Hooker looked back at Bastine, but there was nothing to see, just black smoke, endless explosions and flames, billowing up through the black pallor.
"I have my orders," Hooker said. "And so do you."
"Yes, sir," Captain Leamon said and guided his speeding boat away from Bastine.
And now Hooker sat in his study, the tears fresh on his cheeks, and he remembered it was that day, among all the days of his life, that he most wanted to forget.
The box came about four-thirty in the afternoon. It was delivered by a cab driver who had picked it up at the train station where it had been delivered from ...
Ad infinitum.
It was always the same story. Impossible to trace. Just a plain white box with holes in it, marked "Namamono"— "Perishable."
The general was seated in the dark when he entered the office.
"Excuse me, sir?"
"Come in, Jesse. I was just dozing here. Thinking about the old days."
"Bad news, sir."
"What is it?"
"Another present."
"God damn!"
Garvey put the box on Hooker's desk. "Want me to open it for you?"
"I'll do it."
He took the letter opener out of his drawer, snipped the string and fl
ipped off the top.
It came out slowly. They always did, searching the air with their tongues, their eyes moving in different directions. Jesus, were they ugly.

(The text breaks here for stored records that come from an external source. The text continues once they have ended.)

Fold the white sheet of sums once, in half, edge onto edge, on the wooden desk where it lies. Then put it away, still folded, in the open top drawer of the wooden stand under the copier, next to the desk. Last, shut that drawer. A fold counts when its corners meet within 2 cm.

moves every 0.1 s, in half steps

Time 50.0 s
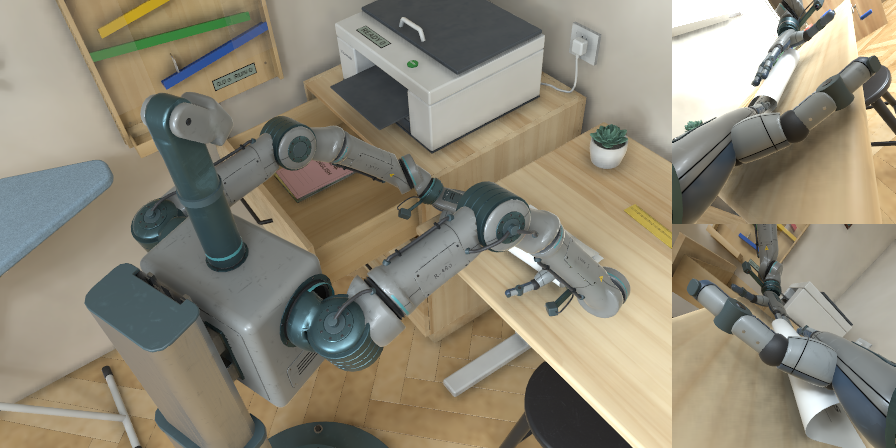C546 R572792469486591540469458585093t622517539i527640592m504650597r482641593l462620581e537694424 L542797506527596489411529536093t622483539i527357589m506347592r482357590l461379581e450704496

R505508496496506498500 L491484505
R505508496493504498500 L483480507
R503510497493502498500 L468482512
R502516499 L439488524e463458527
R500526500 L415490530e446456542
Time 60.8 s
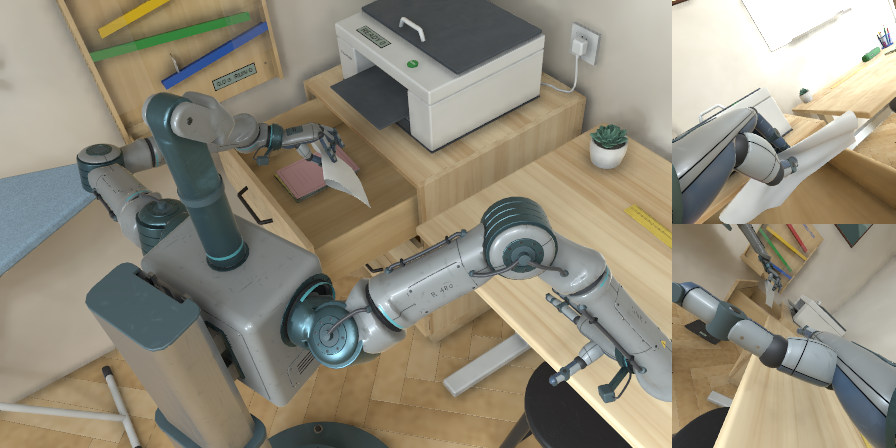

He waited until it had dropped over the side of the box and was strolling across the desk. He nicked it in the side, deep enough to pierce the skin. The chameleon squirmed, its tail lashing behind it. It was a small one, no more than nine or ten inches long. He stuck it again.
The chameleon began to thrash in pain. He jabbed it again and again. Then he put the sharp side of the opener on the chameleon's neck and held it hard against the desk. Its tongue bulged in its mouth, a rolled-up ball of red tissue, trembling in its partly open mouth.
"Is there a message?" Hooker said.
Garvey took out a piece of paper. "It says: 'The fish will eat the fisherman.' "
Hate boiled in Hooker's throat, and with a mighty slash of the letter opener, he decapitated the lizard.
2
THEY HAD FLOWN from Miami to San Francisco and taken the Great Circle flight over the Pole to Tokyo. Then they collapsed for two days. The pickings were slim. The Magician was going to check out Red Bridges' shipyard and then snoop around, see what he could dig up. Eliza had a lunch date with Ira Yerkes, the Tokyo bureau chief for Howe News Service, hoping to pick up some background on AMRAN. O'Hara set out to find an old friend in Japanese army intelligence. As usual, they would use the hotel telephone as a drop in case of emergency.
She had interviewed Yerkes two years before, while he was back in Boston on vacation. He was tall and slender, in his late thirties, and hyper; a darkly handsome man who could hardly sit still long enough to eat lunch. He hadn't changed a bit. She remembered him as a man buzzing with energy and mildly flirtatious, but who acted as if he always had someplace else to go—right that minute, and not necessarily on business, just anyplace at all. It was his nature, and possibly because of it, he was one of the best reporters in the Howe chain.
He picked up some sandwiches in an American-style restaurant and led her to a small park at the edge of the Ginza, near his office building, spread out the food like a picnic and immediately lay back with his eyes closed, facing the sun.